“Massless” Electrons Could Make Way for Faster Electronic Devices
The discovery of “massless” electrons in a phase-change material could bring us faster electronic devices, researchers say.
Phase-change materials have attracted a great deal of attention from researchers due to the contrast in optical and electrical properties between their two phases. Their atomic structures shift from amorphous to crystalline and back again when heated and cooled, and this makes them useful for electronic devices where information needs to be written and rewritten constantly.
Now, researchers at Hiroshima University say that they have found Dirac electrons—electrons that behave as if they have no mass—in a phase-change material commonly used in CDs and DVDs. It is thought that the discovery of “massless” electrons could lead to faster electronic devices.
A “3D Analog” of Graphene
The material in question is GeSb2Te4, a topologically nontrivial phase-change compound commonly used as a memory material in phase-change optical disks. It’s unique because its crystalline phase has Dirac electrons that behave like a “3D analog of graphene.”
In the published research paper, the researchers explain that amorphous phase demonstrates a semiconducting behavior with a large electrical resistivity. In contrast, the crystalline phase behaves like a metallic with lower electrical resistivity.
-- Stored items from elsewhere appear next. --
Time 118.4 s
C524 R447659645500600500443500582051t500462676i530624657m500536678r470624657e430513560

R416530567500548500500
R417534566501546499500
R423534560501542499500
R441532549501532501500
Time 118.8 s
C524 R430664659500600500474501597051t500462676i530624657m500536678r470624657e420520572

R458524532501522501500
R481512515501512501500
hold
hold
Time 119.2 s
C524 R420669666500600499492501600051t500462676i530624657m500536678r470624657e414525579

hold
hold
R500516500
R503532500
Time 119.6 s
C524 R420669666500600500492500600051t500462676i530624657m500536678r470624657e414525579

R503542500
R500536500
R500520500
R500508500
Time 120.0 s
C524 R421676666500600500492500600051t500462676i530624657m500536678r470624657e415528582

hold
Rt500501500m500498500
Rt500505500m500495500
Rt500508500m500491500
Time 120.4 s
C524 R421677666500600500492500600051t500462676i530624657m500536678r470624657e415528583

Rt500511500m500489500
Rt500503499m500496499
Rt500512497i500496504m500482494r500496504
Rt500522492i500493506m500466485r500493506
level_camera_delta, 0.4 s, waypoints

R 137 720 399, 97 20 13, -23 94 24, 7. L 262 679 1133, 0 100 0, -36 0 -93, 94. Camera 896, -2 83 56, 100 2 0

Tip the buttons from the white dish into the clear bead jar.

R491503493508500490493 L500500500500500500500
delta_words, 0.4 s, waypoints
On the left is the crystal structure for GeSb2Te4's intermixed crystalline phase. The center image depicts an "angle-resolved photoemission spectrum of crystalline GeSb2Te4." The right-side image shows a schematic band structure of crystalline GeSb2Te4. Image used courtesy of Akio Kimura, Hiroshima University
Although graphene is already widely used as a high-speed conductor, it has a few shortcomings in electronic devices. However, the researchers say that GeSb2Te4 is a more efficient material that pairs both speed and flexibility. And because each phase has individual reversible properties, it can be used in electronic devices where information is repeated multiple times over.
Chalcogenide Phase-Change Materials
Researchers were already well aware of the contrasting optical and electrical properties in chalcogenide phase-change materials. This has led to their extensive use in memory devices.
However, by performing spin-, time-, and angle-resolved photoemission spectroscopy, the research team found in experimental results that the material’s crystalline phase became topologically nontrivial near the Dirac semimetal phase. This results in linearly dispersive bulk Dirac-like bands that cross the Fermi level and are responsible for the conductivity in the stable crystalline phase of GeSb2Te4.
In addition, the researchers found that the crystalline structure’s surface shares characteristics with a topological insulator, where the internal structure is static while the surface acts as a conductor.
As a 3D version of graphene, GeSb2Te4 integrates speed with the flexibility to make way for the next generation of electrical switching devices.